Don-Tol is a small unincorporated community in southeastern Wharton County, in the U.S. state of Texas. The community is located along FM 1301 southeast of Boling. There is a Don-Tol sign on FM 1301 at County Road 100. The name was used by Mexican workers to address William Toliver Taylor, the owner of a post-Civil War sugar cane plantation.

==History==
The Taylor family moved to Texas in 1846. After the Civil War, brothers William Toliver Taylor and Solomon Tyre Taylor became partners with G. C. Duncan, who owned 583 acre of land in eastern Wharton County. The venture was a success and the two men bought Duncan's acreage. The Taylors expanded their property to 12000 acre, growing corn, cotton, sugar cane, and other crops. The brothers hired Mexican workers to farm their land and the laborers began calling Toliver "Don Tol" in the Spanish style. When the Taylors split the plantation, Tyre named his western half Parkdale, while Toliver named his eastern portion Don Tol. The brothers' hog pasture was sold to the Texas Gulf Sulphur Company and became the town of Newgulf.

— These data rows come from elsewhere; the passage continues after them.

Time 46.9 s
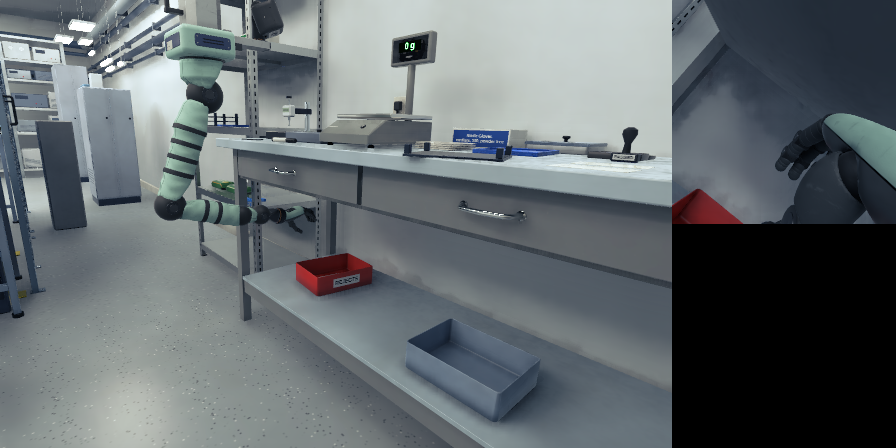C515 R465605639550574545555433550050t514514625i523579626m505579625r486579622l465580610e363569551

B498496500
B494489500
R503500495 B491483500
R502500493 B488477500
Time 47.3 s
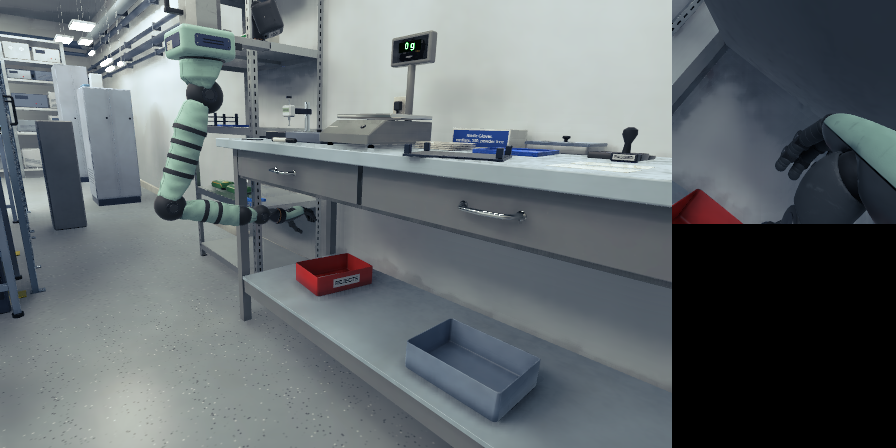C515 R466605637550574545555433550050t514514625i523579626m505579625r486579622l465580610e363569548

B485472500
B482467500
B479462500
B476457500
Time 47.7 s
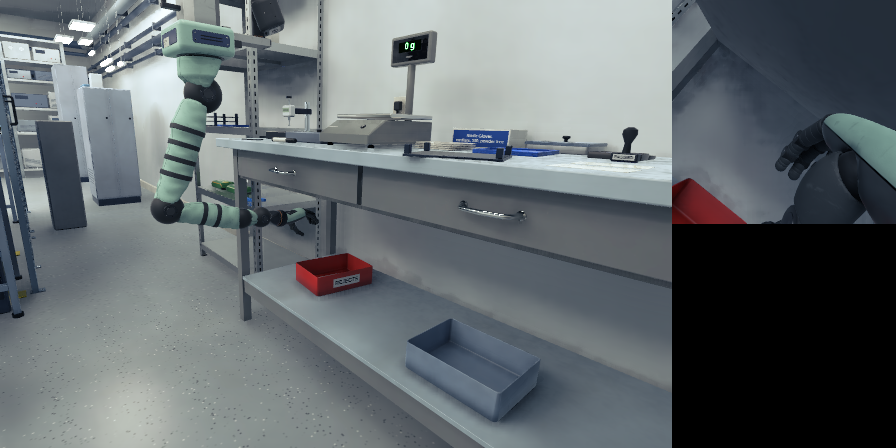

In 1936, there was a factory in Don-Tol. Five years later, its school was absorbed by the Boling Independent School District. A descendant of Toliver, Glenn B. Taylor was killed during World War II when his plane went down in French Indochina. As recently as 1989, the Southern Pacific Railroad ran north and south along FM 1301, while the Atchison, Topeka and Santa Fe Railway ran east and west along the path of the present-day electric transmission lines. Both sets of railroad tracks were gone in 2014.

==Geography==
Don-Tol is on FM 1301 at the intersection of County Road 101, also known as Dontol Road, a distance of 3.6 mi southeast of Boling, 15.0 mi southeast of Wharton and 2.8 mi north of Pledger, a community in Matagorda County. Caney Creek meanders through the area toward the south. There is a business located at County Road 101 and FM 1301. The Don-Tol sign is located to the south at the County Road 100 junction. To the north, there is an electric power sub-station where an overhead transmission line runs east and west.